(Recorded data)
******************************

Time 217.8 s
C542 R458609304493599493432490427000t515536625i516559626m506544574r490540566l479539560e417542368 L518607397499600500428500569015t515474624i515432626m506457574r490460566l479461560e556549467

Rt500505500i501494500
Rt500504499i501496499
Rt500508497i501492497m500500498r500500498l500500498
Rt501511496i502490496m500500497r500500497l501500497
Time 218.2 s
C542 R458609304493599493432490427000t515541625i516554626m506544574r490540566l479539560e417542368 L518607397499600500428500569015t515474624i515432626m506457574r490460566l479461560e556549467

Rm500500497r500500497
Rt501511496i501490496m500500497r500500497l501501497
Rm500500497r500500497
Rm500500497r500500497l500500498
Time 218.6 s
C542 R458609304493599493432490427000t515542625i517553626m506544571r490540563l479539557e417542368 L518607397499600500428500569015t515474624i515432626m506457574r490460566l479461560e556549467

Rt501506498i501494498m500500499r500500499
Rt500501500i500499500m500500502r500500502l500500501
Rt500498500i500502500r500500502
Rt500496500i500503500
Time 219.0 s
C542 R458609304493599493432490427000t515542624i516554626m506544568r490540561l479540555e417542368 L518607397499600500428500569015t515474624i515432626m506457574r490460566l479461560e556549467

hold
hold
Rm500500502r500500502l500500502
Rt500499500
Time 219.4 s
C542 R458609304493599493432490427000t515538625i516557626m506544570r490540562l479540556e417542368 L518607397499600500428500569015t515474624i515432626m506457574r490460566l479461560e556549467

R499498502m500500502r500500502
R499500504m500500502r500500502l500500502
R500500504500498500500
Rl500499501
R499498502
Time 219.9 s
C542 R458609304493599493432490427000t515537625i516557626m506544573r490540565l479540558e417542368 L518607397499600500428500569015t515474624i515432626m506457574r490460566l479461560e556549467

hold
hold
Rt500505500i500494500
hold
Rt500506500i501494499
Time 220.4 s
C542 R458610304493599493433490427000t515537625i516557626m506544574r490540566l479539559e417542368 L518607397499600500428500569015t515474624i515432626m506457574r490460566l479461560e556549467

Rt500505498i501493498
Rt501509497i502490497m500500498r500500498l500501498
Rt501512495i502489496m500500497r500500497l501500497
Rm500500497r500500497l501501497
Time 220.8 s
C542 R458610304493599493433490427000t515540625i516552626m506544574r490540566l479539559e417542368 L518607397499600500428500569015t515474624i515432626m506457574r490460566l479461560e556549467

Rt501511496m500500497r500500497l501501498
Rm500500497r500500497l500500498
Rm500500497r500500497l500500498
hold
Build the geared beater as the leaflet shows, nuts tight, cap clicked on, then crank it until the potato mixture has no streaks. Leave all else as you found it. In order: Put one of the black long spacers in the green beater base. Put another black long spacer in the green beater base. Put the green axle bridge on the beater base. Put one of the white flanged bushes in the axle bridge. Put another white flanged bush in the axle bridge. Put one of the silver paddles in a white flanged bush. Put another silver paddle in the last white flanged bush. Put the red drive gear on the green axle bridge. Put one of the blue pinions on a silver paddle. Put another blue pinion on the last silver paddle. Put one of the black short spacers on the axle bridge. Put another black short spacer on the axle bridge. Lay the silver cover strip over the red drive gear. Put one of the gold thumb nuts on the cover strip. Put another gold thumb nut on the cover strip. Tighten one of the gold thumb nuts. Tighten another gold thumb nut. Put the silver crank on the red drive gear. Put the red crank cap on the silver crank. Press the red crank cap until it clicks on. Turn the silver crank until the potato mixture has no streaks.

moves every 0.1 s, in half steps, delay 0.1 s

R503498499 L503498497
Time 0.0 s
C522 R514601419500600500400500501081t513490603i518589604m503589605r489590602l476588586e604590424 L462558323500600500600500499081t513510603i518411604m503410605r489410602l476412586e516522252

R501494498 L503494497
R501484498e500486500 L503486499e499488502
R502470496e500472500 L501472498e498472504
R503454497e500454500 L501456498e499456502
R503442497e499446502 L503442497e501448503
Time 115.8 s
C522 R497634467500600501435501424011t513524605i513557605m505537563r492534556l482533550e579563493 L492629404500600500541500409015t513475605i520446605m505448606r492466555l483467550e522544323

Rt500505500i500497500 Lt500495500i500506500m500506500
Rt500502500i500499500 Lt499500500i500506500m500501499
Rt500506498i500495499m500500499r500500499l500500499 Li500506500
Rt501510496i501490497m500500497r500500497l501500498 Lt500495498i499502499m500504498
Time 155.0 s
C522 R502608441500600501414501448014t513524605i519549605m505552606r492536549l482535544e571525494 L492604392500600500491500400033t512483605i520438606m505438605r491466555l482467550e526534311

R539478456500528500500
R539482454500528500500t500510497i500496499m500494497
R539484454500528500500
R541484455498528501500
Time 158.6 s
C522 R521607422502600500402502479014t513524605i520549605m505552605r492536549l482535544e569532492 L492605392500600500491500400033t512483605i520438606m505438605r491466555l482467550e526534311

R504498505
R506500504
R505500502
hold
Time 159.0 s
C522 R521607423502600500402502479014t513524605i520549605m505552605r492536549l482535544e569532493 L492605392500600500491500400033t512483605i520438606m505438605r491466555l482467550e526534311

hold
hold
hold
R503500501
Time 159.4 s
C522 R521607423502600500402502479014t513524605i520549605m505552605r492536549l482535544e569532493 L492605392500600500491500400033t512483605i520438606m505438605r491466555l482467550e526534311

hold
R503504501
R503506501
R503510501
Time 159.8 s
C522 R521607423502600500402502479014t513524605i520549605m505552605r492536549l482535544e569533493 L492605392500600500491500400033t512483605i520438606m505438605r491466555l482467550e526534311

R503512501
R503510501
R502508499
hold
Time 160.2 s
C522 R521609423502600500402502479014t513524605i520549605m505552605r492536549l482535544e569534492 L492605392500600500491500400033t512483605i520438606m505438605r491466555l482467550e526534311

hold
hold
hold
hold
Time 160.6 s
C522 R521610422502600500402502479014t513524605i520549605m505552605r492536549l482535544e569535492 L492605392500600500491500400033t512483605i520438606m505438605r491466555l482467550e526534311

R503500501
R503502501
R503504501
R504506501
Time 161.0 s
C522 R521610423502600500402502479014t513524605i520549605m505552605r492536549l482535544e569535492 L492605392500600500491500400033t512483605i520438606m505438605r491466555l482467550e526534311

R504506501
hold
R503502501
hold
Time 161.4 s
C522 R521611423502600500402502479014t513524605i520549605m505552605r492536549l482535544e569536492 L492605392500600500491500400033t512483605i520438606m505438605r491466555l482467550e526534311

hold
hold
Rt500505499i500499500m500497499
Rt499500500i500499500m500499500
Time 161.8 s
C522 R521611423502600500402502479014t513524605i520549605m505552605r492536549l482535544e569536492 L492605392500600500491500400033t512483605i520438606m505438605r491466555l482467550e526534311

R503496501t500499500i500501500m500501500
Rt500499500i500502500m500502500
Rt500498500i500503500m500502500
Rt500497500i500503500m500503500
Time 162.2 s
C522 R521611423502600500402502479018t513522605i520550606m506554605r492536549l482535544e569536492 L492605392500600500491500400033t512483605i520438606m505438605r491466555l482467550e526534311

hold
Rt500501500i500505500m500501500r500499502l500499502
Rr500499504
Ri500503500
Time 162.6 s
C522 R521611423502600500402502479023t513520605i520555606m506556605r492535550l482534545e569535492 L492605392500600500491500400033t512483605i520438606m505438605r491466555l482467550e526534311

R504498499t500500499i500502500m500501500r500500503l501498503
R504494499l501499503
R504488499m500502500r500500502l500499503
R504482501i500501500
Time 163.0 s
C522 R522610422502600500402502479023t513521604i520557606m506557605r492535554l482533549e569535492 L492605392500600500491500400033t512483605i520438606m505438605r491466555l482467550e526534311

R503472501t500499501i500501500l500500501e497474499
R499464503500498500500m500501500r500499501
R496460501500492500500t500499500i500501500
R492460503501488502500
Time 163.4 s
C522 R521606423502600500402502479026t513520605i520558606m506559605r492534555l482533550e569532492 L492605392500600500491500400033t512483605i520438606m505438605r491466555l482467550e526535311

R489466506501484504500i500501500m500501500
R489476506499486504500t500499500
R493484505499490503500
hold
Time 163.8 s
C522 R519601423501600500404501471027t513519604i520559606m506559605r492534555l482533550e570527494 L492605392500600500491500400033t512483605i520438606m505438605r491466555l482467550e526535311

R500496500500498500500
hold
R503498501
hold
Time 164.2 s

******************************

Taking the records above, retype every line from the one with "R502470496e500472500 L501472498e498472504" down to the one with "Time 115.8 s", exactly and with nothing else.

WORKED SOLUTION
R502470496e500472500 L501472498e498472504
R503454497e500454500 L501456498e499456502
R503442497e499446502 L503442497e501448503
Time 115.8 s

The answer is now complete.